History
- Owner: 1910 Ferrovie dello Stato, Civitavecchia ; 1926 Cia Sardia di Armamento e Navigazione, Genoa ; 1937 'Tirrenia' SA di Nav ; 1940 Italian Navy requisition ; 1943 Seized by Germany 9/1943, Kriegsmarine hospital ship ; 1946 'Tirrenia' SA di Nav., Genoa;
- Builder: A. & J. Inglis, Pointhouse, Glasgow, Scotland
- Yard number: 292
- Launched: 10 March 1910
- Fate: Sunk by air attack on 10 June 1944, raised and repaired.
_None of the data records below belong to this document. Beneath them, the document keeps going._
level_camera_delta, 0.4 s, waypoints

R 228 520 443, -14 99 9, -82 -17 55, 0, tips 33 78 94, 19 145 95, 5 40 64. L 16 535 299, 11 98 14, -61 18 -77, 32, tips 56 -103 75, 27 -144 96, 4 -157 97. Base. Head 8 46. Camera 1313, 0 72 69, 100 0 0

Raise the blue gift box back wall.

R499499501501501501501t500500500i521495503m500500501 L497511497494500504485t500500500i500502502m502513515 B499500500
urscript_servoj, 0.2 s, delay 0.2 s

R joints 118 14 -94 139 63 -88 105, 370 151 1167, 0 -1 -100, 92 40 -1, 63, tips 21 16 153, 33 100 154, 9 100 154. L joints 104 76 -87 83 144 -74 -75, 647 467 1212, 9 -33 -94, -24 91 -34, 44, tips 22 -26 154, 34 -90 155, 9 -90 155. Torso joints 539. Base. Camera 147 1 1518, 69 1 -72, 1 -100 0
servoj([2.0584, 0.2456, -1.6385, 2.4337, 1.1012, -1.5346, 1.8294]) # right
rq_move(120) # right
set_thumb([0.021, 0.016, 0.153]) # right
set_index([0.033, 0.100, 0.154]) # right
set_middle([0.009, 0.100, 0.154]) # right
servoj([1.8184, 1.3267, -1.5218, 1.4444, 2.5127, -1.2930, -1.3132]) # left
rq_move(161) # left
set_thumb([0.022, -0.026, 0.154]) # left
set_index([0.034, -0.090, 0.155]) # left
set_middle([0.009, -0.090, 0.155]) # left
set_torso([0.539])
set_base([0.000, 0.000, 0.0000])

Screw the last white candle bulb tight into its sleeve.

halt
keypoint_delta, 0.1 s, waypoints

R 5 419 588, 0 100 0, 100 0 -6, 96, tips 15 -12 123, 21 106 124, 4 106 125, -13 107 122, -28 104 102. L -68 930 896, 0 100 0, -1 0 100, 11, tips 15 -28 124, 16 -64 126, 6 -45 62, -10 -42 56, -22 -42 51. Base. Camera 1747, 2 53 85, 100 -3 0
Scrapped at Palermo

General characteristics
- Type: Passenger ship
- Length: 153.9 feet (BP)
- Beam: 26.6 feet
- Installed power: Steam, triple expansion
- Propulsion: Single screw
- Speed: 12 knots

= SS Tavolara (1910) =

The Italian passenger liner SS Tavolara was built in May 1910. It was renamed in 1910 as Terra Nova and in 1928 as Limbara. The ship was rebuilt during World War II and on 1 February 1944 commissioned as the German hospital ship Innsbruck. It was used for 84 patients. The ship was sunk during an air raid on 9–10 June 1944 at the pier in Trieste.